A Danville City Council committee is endorsing a proposal to spend just over $1.7 million dollars to study about twenty-percent of the city’s sanitary sewer lines. City Engineer Sam Cole says it would be the first phase of a program designed to alleviate overflows and back-ups in basements…
{AUDIO: ‘’We will be cleaning and televising those lines to basically just maintain them, and inspect for the condition of the lines. We’ll also be smoke testing to look for illegal connections like downspouts, cracked lines, storm sewers – things that would let ground water and storm water into the system. That’s probably the biggest cause of our sewer back-ups during rain events. It’s from water that’s not suppose to be in there.’’}
Cole adds phase one will target some areas where sanitary sewer problems sometimes occur….

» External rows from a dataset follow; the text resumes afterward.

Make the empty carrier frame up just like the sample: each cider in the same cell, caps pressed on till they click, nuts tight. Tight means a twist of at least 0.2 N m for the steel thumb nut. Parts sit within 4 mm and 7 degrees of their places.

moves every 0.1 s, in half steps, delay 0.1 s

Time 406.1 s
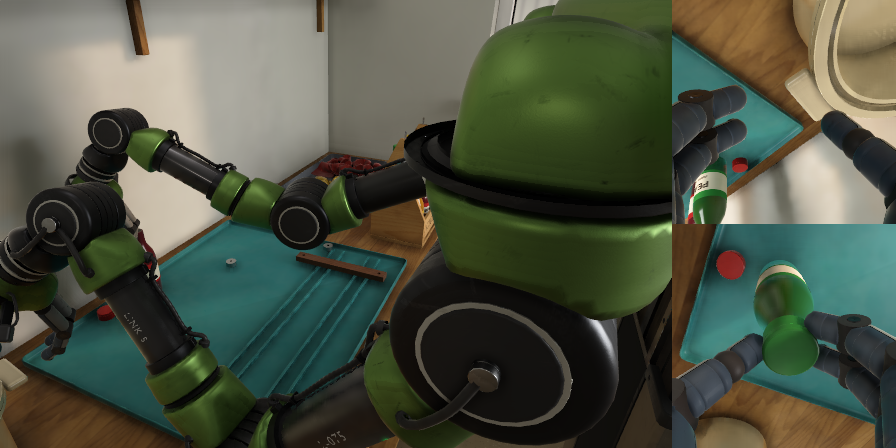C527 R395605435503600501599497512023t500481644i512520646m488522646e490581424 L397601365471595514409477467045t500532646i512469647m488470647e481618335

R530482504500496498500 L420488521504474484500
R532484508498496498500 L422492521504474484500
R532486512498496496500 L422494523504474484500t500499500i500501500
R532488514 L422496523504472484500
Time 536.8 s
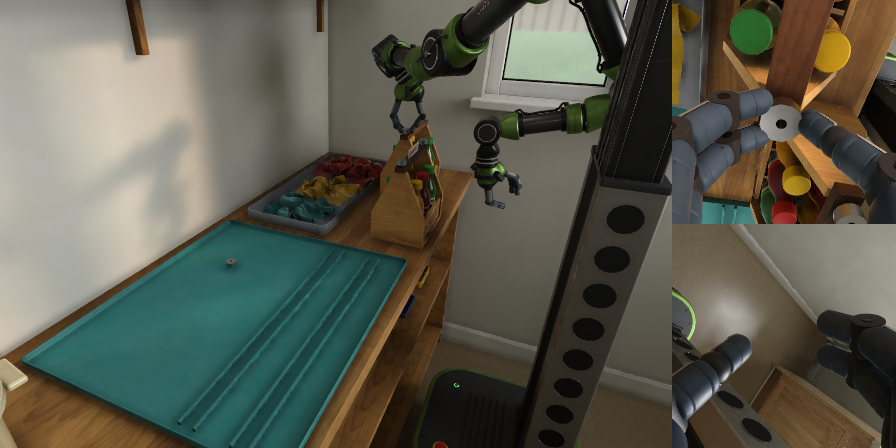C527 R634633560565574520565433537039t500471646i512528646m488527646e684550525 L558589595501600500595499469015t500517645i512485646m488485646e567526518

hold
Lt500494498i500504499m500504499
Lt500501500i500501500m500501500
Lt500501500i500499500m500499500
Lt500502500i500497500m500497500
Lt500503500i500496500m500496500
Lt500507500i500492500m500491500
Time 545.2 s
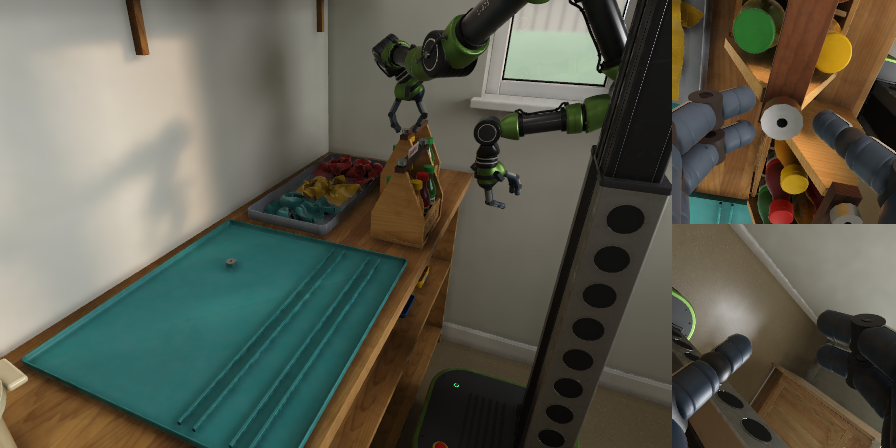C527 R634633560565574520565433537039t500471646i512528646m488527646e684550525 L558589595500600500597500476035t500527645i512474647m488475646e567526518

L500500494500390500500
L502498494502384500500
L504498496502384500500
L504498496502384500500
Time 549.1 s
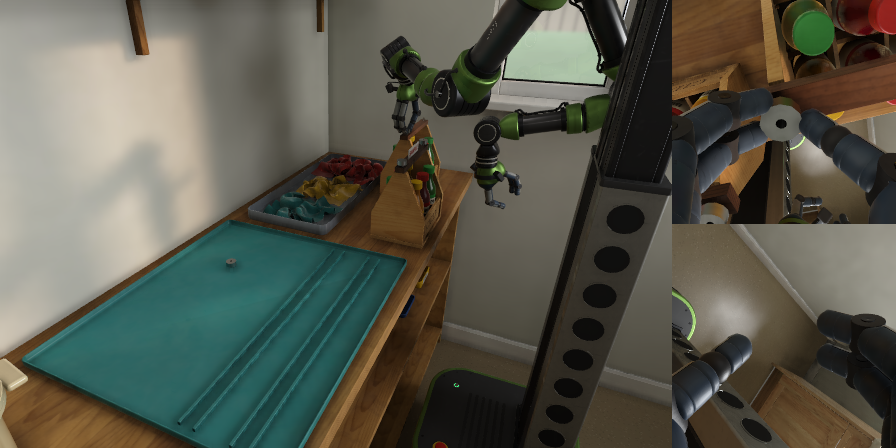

{AUDIO: ‘’The areas will be South Danville, the Heights, the area around and north of the current Carle at the Riverfront development, Eastgate Drive. There’s an area north of Winter Avenue and kind of east of Jackson. There’s a lot of basement back-ups in that area. And there’s also a large area over by Northeast School.’’}
Cole told the Public Works Committee of the Danville City Council that over the next ten years it is hoped sanitary sewer lines over the entire city can be studied. He also says using a lining process where repairs are needed on sewer lines is only about 20-percent of the cost of digging it up to replace it.